Now, if you want rock solid windows with full hardware acceleration on a
consumer system, check out the current generation Mac OSX systems. Due to
the close control they have of their hardware Apple was able to dictate that
all machines from a certain date forward would have a specified minimum of
video hardware functionality. (Essentially the DirectX 7 generation although
Apple would put it in terms of an OpenGL version.) This became part of the
minimum specs for OSX, specifically the Quartz rendering system. (OSX
running as a headless server doesn't care about video hardware, of course.)
Microsoft is doing this also in the next major release of Windows, currently
referred to as Longhorn. If you look around you can find some video clips
for demonstrations of the fully hardware accelerated GDI that integrates
with DirectX.
It looks great but the funny thing is that the windows are no longer
treated as a sort of hardware sprite. They're going to be polygons with the
windows controls and contents painted on.

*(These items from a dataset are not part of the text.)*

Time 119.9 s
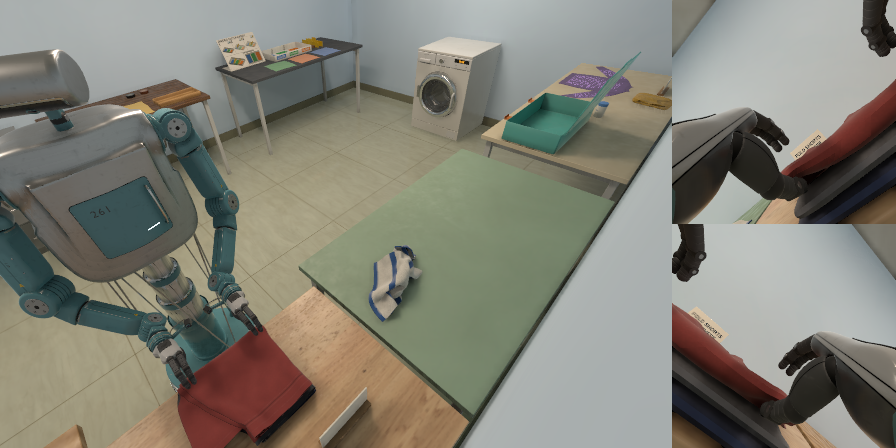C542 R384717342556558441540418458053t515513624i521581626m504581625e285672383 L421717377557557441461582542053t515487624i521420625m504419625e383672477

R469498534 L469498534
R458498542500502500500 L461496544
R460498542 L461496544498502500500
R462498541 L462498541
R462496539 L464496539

The plan is to treat DirectX 7
class video chips as entry level without all the whiz-bangs and DirectX 9
class chips as the top of heap, at least until somebody can think of a
must-have application for more advanced video hardware for desktop apps.

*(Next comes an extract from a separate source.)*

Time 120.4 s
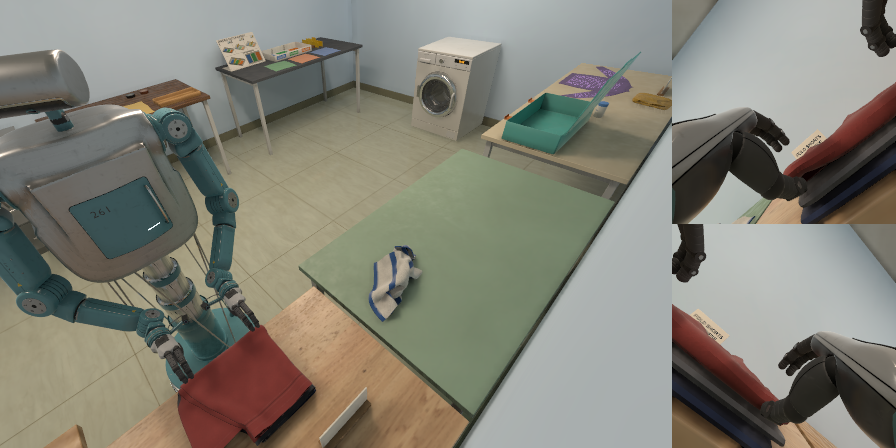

Now, you might wonder, why is this coming so long after the hardware has
become common? Because the hardware is less common than you think. Microsoft
needs to sell new versions of Windows to companies that have vast numbers of
systems and don't change them out that often. Those corporate desktop
typically have minimal video hardware compared to consumer systems. Recently
the embedded solution in Intel chipsets have come to match the minimal
requirements for Longhorn, so the single most important customer finally
became ripe to run a fully hardware driven desktop OS.
Does this mean displays in games will become perfect? Nope. Just as a
window that could have an older machine to a dead halt while being moved is
now trivial game developers are going to find the limits of future PCs. The
desktop environment for Longhorn is fairly predictable and should come
nowhere near taxing a system released any time in the near future since
Longhorn will have to behave reasonably well on older machines.
Game developers are driven by a different set of motivations. While they
don't want to restrict their potential audience they also need to make use
of the newer hardware to make products more dazzling than their predecessors
already available in the bargain bins. Players will have the standard
options for lowering the game's power needs but most will try to get as much
as they can before the display becomes completely useless even if it means
putting up with some flaws like tearing.
The worst part is that this is pretty much impossible to avoid on a PC.
On a console developers can depend on unit #1 through unit #10,000,000
behaving exactly the same. This allows a great deal of fine tuning and is
why, even though it has much in common with a PC, you don't typically see
tearing on a Xbox game from a company with a good QA operation.
The same cannot be said for a PC. You can have two machines of almost
exactly the same specs but one has an Intel chipset and the other a VIA
chipset. These machines will produce slightly different behavior when you
push them to any extent. This can be largely invisible except on benchmarks
and that area where humans are very sensitive, visual pattern recognition.
It isn't just on IBM descended PCs. We ran into big problems way back
when the Amiga 500 and 2000 came out. For most purposes a first generation
512K 500/200 was the same platform as the earlier 1000 but there were little
differences that cause timing nightmares. On one game with a tactical map
display (Lords of the Rising Sun) the update moved at only about 25% of the
1000's speed on a 500/2000 system. It became necessary to test for which
type of Amiga the game was loading on and adjust accordingly. (I'm not sure
if this was ever implemented because I left the company before the game
shipped and QA testing left me with no interest in playing it on my own
time.)
This can be avoided if you can convince developers and gamers to settle
for games that treat four year old PCs as the current pinnacle. Don't
program for 2004 PCs until 2008. Not very likely, you think?